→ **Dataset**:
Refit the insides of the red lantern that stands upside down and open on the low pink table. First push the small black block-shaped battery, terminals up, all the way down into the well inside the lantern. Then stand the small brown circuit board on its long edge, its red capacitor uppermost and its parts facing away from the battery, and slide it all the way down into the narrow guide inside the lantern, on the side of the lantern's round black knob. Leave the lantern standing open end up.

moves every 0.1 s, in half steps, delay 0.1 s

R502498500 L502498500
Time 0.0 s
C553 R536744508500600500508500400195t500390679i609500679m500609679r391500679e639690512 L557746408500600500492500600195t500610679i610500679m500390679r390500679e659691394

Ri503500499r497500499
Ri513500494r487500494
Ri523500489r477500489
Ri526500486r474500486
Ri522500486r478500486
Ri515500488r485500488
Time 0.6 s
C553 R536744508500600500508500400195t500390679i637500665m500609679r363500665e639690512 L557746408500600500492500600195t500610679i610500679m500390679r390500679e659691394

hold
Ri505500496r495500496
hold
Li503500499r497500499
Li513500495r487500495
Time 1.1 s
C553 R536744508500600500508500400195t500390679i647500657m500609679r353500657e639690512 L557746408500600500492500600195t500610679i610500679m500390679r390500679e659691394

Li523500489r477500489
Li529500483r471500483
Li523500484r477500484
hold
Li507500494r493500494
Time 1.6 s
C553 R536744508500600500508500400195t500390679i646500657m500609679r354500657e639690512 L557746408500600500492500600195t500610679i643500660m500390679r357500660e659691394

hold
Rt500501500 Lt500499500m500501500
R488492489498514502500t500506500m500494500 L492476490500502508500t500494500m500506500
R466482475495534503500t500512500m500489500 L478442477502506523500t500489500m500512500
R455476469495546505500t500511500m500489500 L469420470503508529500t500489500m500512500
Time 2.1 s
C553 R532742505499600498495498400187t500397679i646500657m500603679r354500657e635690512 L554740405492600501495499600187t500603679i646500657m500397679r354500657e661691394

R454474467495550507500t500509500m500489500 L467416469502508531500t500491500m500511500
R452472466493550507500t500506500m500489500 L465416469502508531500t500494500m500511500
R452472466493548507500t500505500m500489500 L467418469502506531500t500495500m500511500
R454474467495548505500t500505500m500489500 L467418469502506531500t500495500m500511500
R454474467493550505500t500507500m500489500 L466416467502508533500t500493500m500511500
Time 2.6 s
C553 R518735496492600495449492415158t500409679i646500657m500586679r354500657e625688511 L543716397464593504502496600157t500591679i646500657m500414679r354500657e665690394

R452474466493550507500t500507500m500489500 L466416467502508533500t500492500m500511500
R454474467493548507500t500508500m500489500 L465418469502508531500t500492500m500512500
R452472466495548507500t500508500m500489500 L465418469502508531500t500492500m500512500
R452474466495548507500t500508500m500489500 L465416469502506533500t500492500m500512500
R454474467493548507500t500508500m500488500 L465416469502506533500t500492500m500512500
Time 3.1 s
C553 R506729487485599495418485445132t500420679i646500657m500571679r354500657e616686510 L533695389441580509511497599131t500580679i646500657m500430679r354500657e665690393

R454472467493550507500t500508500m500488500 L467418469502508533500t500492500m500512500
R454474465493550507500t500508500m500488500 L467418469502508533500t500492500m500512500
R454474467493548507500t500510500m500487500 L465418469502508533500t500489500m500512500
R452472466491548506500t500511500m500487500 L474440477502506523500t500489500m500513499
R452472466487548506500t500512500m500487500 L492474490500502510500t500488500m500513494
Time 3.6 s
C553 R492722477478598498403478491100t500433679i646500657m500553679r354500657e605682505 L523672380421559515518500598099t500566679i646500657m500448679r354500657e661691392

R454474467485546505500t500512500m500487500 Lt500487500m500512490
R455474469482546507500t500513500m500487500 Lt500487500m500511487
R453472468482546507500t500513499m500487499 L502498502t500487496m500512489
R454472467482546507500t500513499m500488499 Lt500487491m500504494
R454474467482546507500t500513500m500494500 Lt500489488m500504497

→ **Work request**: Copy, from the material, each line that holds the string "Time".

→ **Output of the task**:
Time 0.0 s
Time 0.6 s
Time 1.1 s
Time 1.6 s
Time 2.1 s
Time 2.6 s
Time 3.1 s
Time 3.6 s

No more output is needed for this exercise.